The man with a briefcase was stunned for a moment. Getting out of a cab early sunny Monday morning at State Street and Wacker Drive, he had obviously not heard the news. He stared for a while at the large declarative signs nearby, “Bridge Closed” and “Sidewalk Closed.” Then he shrugged his shoulders and said, as he started walking east, “OK, then. It’s Wabash for me.”
And it will be for a while. Those signs and some barricades signaled that the city’s Department of Transportation had commenced what it deems emergency repair work on the State Street Bridge above and over the Chicago River. The bridge is closed to all vehicular and pedestrian traffic for the removal and replacement of floor beams, rehabilitation of multiple center lock components, and viaduct repairs north of the bridge. It is scheduled to be finished by mid-November, but you know how these things go.
Tens of thousands of us cross our bridges every day without an ounce of notice or appreciation.
The river? We love the river. The river is why we are here; it has for hundreds of years played a crucial role first for transportation, fishing, and farming and later as a shortcut between the Mississippi River and Lake Michigan, creating Chicago. It is a magnificent thing, 50 miles in length along its three branches, taking a hard left at Wacker Drive and later flowing into the Illinois and Michigan Canal and Chicago Sanitary and Ship Canal, then into the Des Plaines River and, eventually, winding up in the Gulf of Mexico. It is 21 feet deep at its deepest point and 800 feet wide at its widest.
But why not take a minute and consider our bridges?
Maybe this will help: There is not a city in the world — not Paris, not Venice — with more movable bridges than Chicago. There are 52 of them over the river.
As an alternative to using canoes to get across, people built the first bridge in 1831 across the North Branch. It was meant to allow easy access to and less dangerous egress from a saloon. The bridge didn’t last long, but in 1834 came the city’s first movable bridge, a drawbridge at Dearborn Street which, legend has it, got stuck so often that it was chopped up to be used as firewood.
All sorts of bridges and designs were featured across the river during the following decades of the 19th century. They were swing bridges, jackknife bridges, vertical lift bridges, rolling lift bridges. By the mid-1880s, 35 movable bridges spanned the river.
Then in 1902, the Cortland Street Bridge became the first trunnion bascule bridge ever built. Essentially a drawbridge with two halves that moved, this design (bascule is French for “seesaw”) became known as a “Chicago-style bridge” and was the dominant design for all bridges that followed.
My favorite has long been the Michigan Avenue Bridge, built between 1917 and 1920, the work of architect Edward Bennett. Have a look, if you never have, at the relief sculptures that adorn the pylons that sit at each of the bridge’s corners: “The Pioneers,” with John Kinzie, one of the city’s first settlers (northwest); “The Discoverers,” marking the exploits of explorers Marquette and Joliet (northeast); “Defense,” depicting the Battle of Fort Dearborn (southwest); and “Regeneration,” honoring the city’s rebuilding after the fire of 1871 (southeast).

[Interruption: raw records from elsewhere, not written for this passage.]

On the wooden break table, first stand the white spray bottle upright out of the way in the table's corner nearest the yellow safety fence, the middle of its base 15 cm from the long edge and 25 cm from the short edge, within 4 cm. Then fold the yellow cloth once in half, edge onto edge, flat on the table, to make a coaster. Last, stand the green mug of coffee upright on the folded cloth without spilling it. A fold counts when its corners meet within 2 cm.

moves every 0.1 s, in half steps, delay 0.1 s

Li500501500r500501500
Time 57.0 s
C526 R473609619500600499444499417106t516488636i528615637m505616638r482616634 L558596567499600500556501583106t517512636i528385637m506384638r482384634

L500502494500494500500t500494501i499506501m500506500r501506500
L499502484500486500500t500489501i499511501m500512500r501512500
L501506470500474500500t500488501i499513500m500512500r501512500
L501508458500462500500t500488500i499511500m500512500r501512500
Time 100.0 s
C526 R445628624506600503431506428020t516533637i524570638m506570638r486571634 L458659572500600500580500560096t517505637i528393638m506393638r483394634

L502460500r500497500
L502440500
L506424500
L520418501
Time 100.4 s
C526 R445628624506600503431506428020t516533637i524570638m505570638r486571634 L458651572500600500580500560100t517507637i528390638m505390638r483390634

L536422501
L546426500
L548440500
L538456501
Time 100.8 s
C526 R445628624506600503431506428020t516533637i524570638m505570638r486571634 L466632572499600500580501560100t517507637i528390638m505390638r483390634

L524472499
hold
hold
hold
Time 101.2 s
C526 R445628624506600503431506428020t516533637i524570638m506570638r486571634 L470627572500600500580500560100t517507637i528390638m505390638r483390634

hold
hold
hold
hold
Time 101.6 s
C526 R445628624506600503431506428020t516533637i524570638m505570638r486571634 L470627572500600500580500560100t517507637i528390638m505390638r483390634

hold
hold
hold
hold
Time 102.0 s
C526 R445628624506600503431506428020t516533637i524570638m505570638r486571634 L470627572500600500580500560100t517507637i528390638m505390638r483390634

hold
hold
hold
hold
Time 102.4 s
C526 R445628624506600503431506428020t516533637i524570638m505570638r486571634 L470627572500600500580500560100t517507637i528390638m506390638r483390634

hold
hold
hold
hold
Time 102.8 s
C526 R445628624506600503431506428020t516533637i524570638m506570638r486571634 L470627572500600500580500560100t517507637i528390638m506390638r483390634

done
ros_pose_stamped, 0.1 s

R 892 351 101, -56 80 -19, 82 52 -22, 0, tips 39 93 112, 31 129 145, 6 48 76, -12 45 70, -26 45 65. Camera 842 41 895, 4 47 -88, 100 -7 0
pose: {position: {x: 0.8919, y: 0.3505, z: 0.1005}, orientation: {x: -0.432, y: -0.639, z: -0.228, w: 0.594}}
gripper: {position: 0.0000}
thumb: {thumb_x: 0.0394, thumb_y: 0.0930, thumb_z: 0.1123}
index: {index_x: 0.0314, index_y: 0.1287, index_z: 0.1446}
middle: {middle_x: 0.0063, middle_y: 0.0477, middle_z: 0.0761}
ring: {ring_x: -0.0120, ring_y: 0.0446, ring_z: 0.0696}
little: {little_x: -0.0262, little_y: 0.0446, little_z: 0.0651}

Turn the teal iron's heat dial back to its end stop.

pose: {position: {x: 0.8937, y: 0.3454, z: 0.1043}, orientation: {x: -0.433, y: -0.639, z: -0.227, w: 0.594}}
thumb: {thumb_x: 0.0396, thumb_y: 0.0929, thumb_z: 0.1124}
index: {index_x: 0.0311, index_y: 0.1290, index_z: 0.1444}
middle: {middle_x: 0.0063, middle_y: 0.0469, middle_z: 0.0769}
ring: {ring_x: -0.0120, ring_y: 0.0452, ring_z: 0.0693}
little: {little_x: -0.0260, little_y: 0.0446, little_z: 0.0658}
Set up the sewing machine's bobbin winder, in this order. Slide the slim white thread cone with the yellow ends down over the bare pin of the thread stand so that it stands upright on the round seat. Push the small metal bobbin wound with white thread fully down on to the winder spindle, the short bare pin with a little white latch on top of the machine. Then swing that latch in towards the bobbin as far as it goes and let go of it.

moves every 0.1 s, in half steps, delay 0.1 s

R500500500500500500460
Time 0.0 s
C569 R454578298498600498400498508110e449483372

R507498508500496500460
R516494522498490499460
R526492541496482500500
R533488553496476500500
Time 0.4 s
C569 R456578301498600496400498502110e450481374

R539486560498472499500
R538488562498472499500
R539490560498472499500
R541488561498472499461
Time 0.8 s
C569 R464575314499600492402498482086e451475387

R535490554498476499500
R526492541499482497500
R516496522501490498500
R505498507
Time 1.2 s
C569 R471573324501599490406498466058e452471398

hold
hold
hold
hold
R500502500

Sometimes I will walk down the stairs and cross the bridge on its lower level, where I am quickly hit with the cinematic memory of Eliot Ness (Kevin Costner) meeting cop Jim Malone (Sean Connery) in the 1987 film “The Untouchables,” screenplay by Chicago’s own David Mamet.
From the bridge, you can hear the past whisper of the Native Americans who found skunk cabbage and wild onion on its banks and affixed to this site the Indian name for those earth products, Checagou, and of the engineering geniuses who reversed the river’s flow in 1900 to keep the lake clean.
And I always recall an old journalism tale.
Many years ago, the story goes, a reporter was sent out on assignment but failed to return at the appointed hour, missing his deadline because he had spent the afternoon in a cozy saloon.
When he got back to the office, an angry editor shouted, “Where the hell have you been? You were supposed to file your story by noon. It’s already past six. Why weren’t you here? Where were you?”
“The bridge was up,” said the reporter.

Few people have appreciated the bridges more than writer Janice Rosenberg, who wrote of them in the 1991 magazine of the Chicago Historical Society (now the Chicago History Museum), saying, in part, “Viewed from all directions, Chicago’s bridges are works of art as well as wonders of modern engineering.”
And now, one last thing as the work crews get to work and commuters adjust: The State Street Bridge is not the State Street Bridge.
Its scheduled 1939 opening was delayed due to material shortages caused by World War II. When finally dedicated on May 28, 1949, it was formally named the Bataan-Corregidor Memorial Bridge.
There is a plaque that reads, “Dedicated to the memory of those gallant heroes from the Chicago area who were members of the besieged garrison of the Bataan peninsula and at Corregidor, Philippine Islands, in World War II. May the courage and fortitude displayed by this group in the face of adversity be a constant inspiration to our citizens.”